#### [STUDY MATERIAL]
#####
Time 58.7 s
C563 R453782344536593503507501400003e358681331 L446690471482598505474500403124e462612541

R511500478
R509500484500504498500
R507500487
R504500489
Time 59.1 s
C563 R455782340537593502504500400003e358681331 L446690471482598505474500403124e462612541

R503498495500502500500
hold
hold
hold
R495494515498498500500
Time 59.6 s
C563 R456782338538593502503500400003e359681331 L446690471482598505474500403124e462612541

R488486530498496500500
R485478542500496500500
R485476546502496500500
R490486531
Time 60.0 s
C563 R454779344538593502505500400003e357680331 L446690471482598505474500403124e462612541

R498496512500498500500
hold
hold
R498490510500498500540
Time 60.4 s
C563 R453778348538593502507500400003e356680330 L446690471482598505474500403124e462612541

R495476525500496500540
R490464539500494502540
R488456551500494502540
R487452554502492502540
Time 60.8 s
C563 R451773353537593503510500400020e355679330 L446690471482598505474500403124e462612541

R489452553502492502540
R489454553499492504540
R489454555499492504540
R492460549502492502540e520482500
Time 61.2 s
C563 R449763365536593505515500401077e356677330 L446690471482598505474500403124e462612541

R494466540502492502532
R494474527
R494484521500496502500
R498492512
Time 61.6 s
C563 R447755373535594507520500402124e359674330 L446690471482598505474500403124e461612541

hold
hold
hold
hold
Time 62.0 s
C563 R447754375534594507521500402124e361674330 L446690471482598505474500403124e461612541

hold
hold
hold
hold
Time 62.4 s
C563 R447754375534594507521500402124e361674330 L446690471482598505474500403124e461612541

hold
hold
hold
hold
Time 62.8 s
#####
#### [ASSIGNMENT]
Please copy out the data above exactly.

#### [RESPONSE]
Time 58.7 s
C563 R453782344536593503507501400003e358681331 L446690471482598505474500403124e462612541

R511500478
R509500484500504498500
R507500487
R504500489
Time 59.1 s
C563 R455782340537593502504500400003e358681331 L446690471482598505474500403124e462612541

R503498495500502500500
hold
hold
hold
R495494515498498500500
Time 59.6 s
C563 R456782338538593502503500400003e359681331 L446690471482598505474500403124e462612541

R488486530498496500500
R485478542500496500500
R485476546502496500500
R490486531
Time 60.0 s
C563 R454779344538593502505500400003e357680331 L446690471482598505474500403124e462612541

R498496512500498500500
hold
hold
R498490510500498500540
Time 60.4 s
C563 R453778348538593502507500400003e356680330 L446690471482598505474500403124e462612541

R495476525500496500540
R490464539500494502540
R488456551500494502540
R487452554502492502540
Time 60.8 s
C563 R451773353537593503510500400020e355679330 L446690471482598505474500403124e462612541

R489452553502492502540
R489454553499492504540
R489454555499492504540
R492460549502492502540e520482500
Time 61.2 s
C563 R449763365536593505515500401077e356677330 L446690471482598505474500403124e462612541

R494466540502492502532
R494474527
R494484521500496502500
R498492512
Time 61.6 s
C563 R447755373535594507520500402124e359674330 L446690471482598505474500403124e461612541

hold
hold
hold
hold
Time 62.0 s
C563 R447754375534594507521500402124e361674330 L446690471482598505474500403124e461612541

hold
hold
hold
hold
Time 62.4 s
C563 R447754375534594507521500402124e361674330 L446690471482598505474500403124e461612541

hold
hold
hold
hold
Time 62.8 s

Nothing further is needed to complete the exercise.